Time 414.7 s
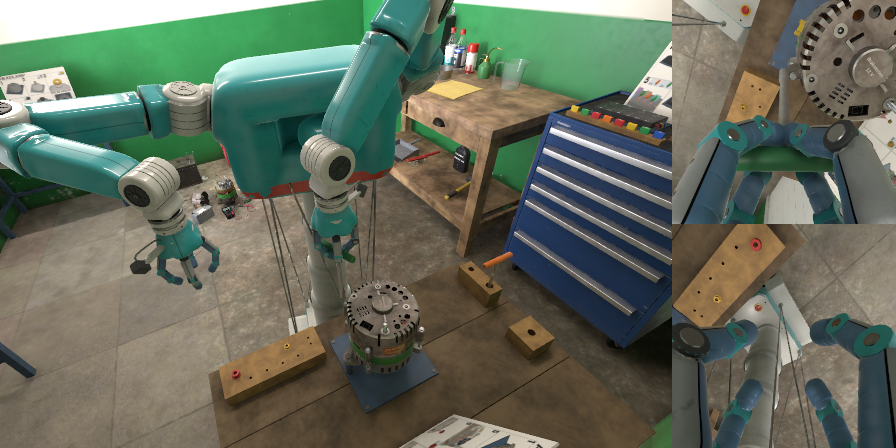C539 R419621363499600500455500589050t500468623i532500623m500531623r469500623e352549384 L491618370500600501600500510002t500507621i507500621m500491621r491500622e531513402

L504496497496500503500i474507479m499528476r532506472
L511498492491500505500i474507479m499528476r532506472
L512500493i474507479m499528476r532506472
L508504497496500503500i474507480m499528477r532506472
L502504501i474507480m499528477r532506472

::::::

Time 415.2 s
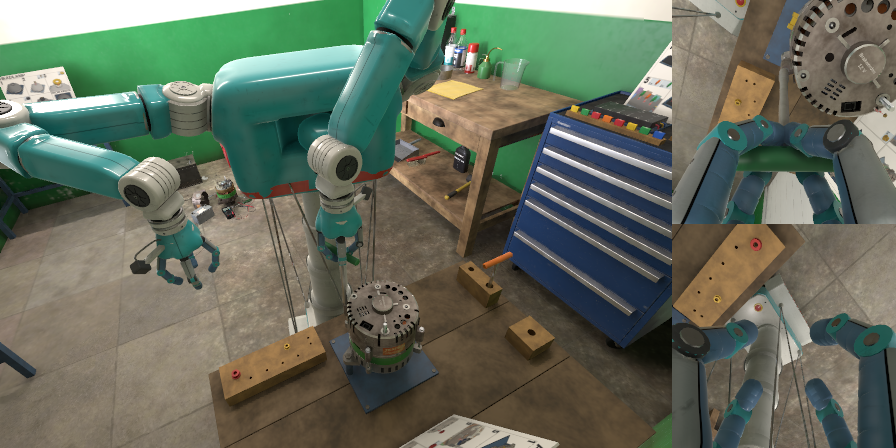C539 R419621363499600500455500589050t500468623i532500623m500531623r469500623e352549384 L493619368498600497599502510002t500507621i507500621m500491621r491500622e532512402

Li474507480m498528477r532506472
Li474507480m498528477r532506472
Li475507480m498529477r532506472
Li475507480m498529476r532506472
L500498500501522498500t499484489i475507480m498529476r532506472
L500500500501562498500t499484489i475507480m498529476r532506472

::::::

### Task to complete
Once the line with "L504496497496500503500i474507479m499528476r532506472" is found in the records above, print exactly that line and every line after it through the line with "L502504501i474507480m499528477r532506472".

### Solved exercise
L504496497496500503500i474507479m499528476r532506472
L511498492491500505500i474507479m499528476r532506472
L512500493i474507479m499528476r532506472
L508504497496500503500i474507480m499528477r532506472
L502504501i474507480m499528477r532506472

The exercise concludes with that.